Theobald Schrems (17 February 1893 – 15 November 1963) was the founder of the Musikgymnasium der Regensburger Domspatzen, a musical gymnasium for the boys' choir Regensburger Domspatzen at the Regensburg Cathedral.

== Career ==

Schrems was born in Mitterteich. After his studies, he was ordained a priest in June 1917. From 1924 until his death in 1963, he was director of music at the Regensburg Cathedral, gaining worldwide acclaim under him. He studied for his state examination for school and church music with Carl Thiel from 1925 to 1928.

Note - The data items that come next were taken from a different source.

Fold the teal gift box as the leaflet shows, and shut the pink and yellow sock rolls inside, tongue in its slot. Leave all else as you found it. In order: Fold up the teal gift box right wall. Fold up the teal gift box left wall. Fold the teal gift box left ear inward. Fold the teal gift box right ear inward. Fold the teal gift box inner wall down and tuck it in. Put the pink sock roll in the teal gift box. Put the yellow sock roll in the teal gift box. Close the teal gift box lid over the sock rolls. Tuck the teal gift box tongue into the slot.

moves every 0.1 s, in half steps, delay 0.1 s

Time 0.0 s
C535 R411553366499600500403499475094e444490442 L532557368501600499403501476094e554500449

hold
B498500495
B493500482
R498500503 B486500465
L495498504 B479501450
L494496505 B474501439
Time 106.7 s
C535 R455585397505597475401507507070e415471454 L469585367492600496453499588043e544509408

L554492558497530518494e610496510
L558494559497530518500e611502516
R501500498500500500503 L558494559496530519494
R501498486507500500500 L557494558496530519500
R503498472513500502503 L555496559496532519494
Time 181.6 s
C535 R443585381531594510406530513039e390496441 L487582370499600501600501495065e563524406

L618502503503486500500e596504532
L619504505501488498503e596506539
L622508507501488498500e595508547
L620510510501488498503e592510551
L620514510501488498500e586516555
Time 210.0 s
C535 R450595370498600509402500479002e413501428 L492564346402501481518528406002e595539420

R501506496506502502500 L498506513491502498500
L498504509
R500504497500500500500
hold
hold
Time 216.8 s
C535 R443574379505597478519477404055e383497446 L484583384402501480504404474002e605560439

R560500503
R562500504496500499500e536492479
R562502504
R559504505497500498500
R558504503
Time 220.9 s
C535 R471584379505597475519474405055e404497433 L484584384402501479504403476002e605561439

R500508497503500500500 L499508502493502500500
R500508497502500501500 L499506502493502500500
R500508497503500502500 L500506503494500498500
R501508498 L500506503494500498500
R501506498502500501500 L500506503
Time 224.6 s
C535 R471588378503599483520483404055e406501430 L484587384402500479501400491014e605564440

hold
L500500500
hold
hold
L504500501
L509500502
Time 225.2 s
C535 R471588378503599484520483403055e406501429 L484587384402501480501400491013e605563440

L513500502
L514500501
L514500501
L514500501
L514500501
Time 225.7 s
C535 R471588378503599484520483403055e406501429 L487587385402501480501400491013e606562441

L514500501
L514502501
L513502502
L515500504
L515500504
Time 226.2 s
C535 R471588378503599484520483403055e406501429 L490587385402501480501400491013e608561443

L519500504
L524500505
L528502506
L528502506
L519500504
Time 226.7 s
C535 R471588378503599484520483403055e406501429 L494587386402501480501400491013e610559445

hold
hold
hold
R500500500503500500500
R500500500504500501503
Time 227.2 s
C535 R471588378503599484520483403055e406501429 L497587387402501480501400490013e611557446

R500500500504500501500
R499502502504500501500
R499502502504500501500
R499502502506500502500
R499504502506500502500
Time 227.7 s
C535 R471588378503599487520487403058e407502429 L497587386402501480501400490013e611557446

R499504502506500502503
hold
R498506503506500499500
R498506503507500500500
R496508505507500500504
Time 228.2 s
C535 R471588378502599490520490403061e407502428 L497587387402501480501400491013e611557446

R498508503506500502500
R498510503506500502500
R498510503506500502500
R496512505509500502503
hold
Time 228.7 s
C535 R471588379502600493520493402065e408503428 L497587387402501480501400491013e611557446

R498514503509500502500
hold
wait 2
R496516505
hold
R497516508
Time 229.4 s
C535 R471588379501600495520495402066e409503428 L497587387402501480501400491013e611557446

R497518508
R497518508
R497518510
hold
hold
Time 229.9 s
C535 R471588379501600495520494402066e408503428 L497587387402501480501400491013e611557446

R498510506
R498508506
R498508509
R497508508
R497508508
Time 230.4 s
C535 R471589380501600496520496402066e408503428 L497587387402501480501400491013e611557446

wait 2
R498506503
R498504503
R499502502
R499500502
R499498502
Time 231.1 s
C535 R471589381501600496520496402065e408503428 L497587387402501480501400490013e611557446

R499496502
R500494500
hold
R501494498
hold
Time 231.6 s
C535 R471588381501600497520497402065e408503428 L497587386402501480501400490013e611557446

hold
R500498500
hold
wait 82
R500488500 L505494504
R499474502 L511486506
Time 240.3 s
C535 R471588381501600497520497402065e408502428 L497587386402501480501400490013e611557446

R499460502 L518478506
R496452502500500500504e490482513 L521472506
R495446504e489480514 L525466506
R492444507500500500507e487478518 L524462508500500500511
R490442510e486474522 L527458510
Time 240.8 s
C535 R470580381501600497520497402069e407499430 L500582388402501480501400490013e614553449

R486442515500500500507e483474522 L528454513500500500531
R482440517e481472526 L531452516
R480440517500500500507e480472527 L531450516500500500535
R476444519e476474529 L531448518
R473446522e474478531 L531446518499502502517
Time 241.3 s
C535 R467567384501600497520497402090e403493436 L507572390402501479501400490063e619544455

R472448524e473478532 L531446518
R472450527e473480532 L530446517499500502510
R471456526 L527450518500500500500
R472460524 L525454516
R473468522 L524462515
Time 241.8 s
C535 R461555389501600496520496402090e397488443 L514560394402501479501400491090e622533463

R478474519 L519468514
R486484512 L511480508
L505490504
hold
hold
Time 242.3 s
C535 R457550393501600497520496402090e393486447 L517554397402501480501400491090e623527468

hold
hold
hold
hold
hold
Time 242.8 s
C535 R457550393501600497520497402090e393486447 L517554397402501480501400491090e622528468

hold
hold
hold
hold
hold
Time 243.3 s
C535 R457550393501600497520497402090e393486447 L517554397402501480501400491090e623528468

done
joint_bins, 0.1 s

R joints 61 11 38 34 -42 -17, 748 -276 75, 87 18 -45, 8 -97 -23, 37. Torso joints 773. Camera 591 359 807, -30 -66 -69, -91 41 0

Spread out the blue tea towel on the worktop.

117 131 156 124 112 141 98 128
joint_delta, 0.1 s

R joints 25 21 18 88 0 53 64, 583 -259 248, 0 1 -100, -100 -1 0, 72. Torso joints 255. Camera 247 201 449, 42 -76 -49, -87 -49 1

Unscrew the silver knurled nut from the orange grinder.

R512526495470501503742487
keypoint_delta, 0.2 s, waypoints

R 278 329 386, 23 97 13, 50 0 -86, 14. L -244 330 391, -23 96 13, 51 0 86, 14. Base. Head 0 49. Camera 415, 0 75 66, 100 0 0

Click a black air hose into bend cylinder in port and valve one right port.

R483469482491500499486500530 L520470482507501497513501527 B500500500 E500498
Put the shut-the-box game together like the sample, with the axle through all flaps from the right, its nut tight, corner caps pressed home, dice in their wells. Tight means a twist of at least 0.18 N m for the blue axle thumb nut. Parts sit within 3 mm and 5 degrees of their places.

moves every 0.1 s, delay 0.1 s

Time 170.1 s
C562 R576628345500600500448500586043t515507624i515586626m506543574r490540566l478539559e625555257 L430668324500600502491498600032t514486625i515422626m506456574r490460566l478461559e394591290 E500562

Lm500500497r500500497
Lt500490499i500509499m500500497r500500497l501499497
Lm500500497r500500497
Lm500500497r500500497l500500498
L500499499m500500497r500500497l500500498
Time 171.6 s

He was instrumental in creating of a new organisational structure for the boys with high school, boarding school and choir united under one roof. Under his leadership the choir achieved the fame it still enjoys today. He also worked with the Bavarian Radio Symphony in the early 1960s.

In 1963, Schrems was made an honorary citizen of Regensburg. He was awarded the Bavarian Order of Merit in 1959. Streets in Regensburg and Mitterteich are named after him, in Mitterteich also a school, which houses a bust of him.

Franz Lehrndorfer, who had worked under Schrems, composed in his honour a Mass for four-part male choir. The premiere took place in the cathedral on 9 November 2008 by a choir of former members of the Domspatzen.